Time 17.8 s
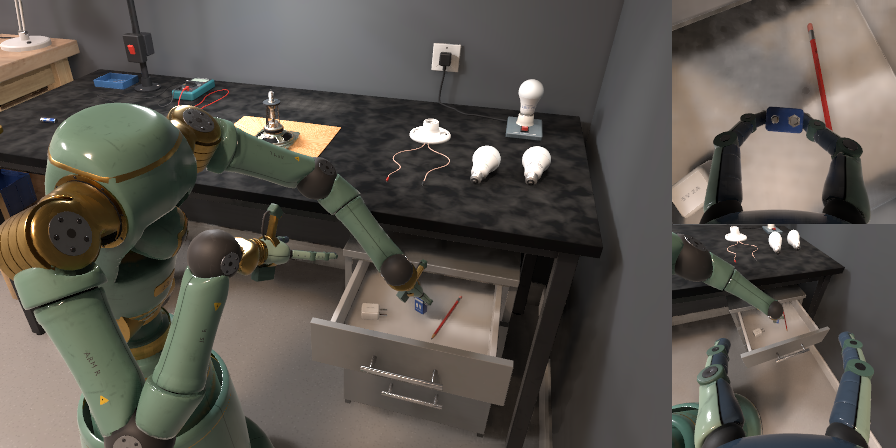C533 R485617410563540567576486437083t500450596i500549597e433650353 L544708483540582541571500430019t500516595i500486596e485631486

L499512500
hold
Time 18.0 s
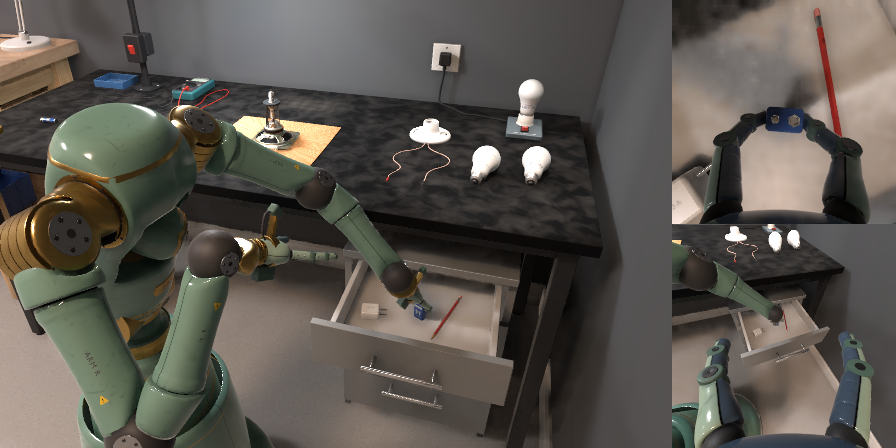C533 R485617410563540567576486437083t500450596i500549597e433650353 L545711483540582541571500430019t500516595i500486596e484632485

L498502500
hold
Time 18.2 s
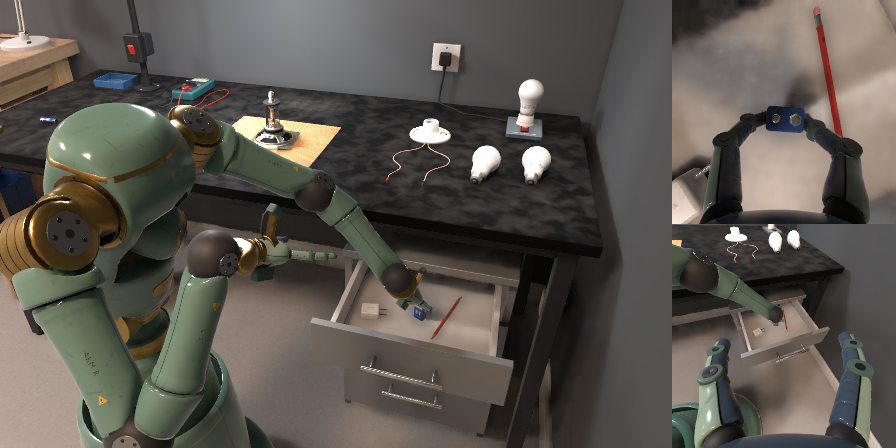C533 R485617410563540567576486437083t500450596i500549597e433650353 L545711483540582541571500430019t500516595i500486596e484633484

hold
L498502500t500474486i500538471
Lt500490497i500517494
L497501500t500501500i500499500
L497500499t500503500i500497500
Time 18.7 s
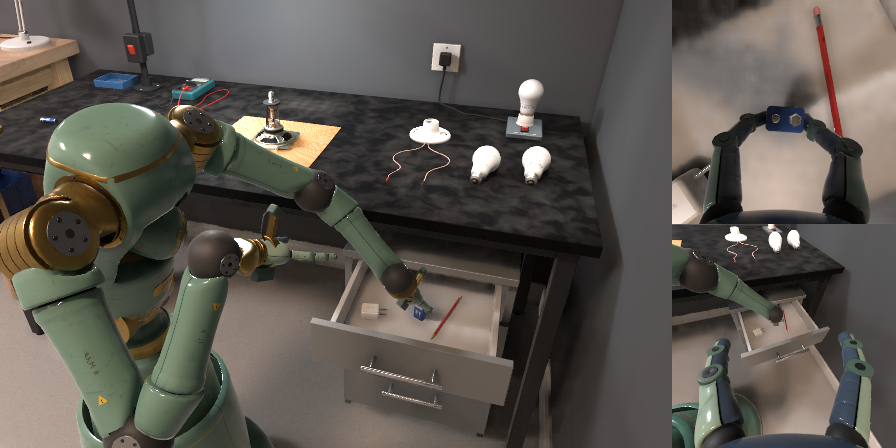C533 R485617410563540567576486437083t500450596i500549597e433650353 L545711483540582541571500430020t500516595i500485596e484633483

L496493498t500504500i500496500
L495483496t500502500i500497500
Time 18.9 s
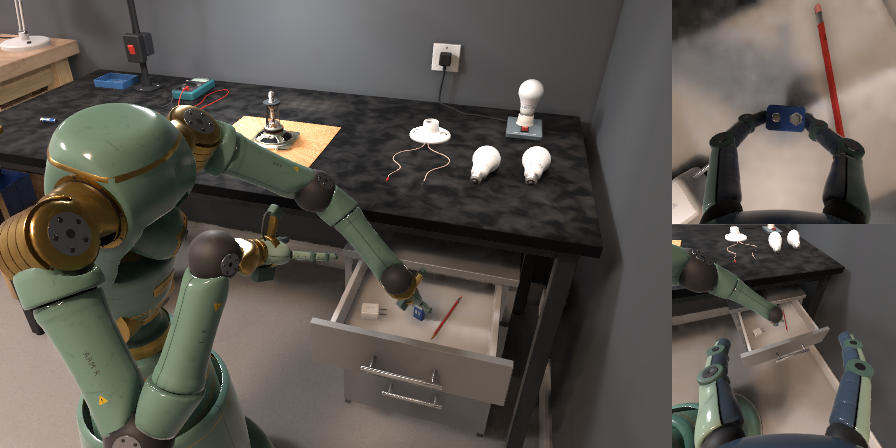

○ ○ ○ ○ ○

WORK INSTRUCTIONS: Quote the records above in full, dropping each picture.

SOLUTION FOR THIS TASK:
Time 17.8 s
C533 R485617410563540567576486437083t500450596i500549597e433650353 L544708483540582541571500430019t500516595i500486596e485631486

L499512500
hold
Time 18.0 s
C533 R485617410563540567576486437083t500450596i500549597e433650353 L545711483540582541571500430019t500516595i500486596e484632485

L498502500
hold
Time 18.2 s
C533 R485617410563540567576486437083t500450596i500549597e433650353 L545711483540582541571500430019t500516595i500486596e484633484

hold
L498502500t500474486i500538471
Lt500490497i500517494
L497501500t500501500i500499500
L497500499t500503500i500497500
Time 18.7 s
C533 R485617410563540567576486437083t500450596i500549597e433650353 L545711483540582541571500430020t500516595i500485596e484633483

L496493498t500504500i500496500
L495483496t500502500i500497500
Time 18.9 s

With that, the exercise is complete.